I associate this "the technical foundation" stuff very much with the public relations department of MCI, puffing up that company's own importance after they acquired Vint Cert ("Cerf," obviously, but I love "Cert" as a Freudian slip!) as a director or senior officer. (Somebody please correct me on which it was.)

MCI's pioneering, to my mind, deserves most kudos not for TCP/IP, but for their microwave line between St. Louis and Chicago, which both demonstrated it, and a lot of other good engineering, no doubt, but also cleared out the legalistic underbrush in Washington, and made it clear to the world that the age of copper wire was over. (Some fashion designer at the time was trying to make us all wear green suits, but I have only ever seen two. One was on the MCI lobbyist who visited my office in the Rayburn House Office Building in 1968 or '69, and the other on a Secret Service man I almost bumped into when President Nixon passed me on his way to the Senate Dining Room about that time. They, the suits, not the lobbyist and the security guy, then vanished without a trace, and upscale polyester was the rag trade's next inane try.)
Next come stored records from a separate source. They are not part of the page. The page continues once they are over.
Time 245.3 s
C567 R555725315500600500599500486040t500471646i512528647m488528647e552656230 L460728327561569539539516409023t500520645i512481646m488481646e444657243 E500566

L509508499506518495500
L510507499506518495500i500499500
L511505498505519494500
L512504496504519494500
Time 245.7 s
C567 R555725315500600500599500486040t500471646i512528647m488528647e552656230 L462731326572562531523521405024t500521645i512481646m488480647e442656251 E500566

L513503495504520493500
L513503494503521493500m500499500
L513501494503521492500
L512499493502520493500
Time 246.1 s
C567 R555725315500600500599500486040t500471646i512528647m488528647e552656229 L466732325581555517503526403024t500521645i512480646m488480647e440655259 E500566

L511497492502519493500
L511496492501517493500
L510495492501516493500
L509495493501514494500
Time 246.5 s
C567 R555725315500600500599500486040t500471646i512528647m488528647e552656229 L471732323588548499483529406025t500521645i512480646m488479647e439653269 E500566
The fact is the Internet was perking along quite nicely, i.e. it had its foundations in place, with all those bang-bang-bang addresses, before the excellent Cerf came along and eased expansion with his development of TCP/IP/.

TCP/IP was useful, and is today necessary, but it's the ceiling of the first floor, or maybe the floor of the mezzanine.

It's not any foundation.

David Lloyd-Jones (talk) 11:52, 26 August 2015 (UTC)[reply]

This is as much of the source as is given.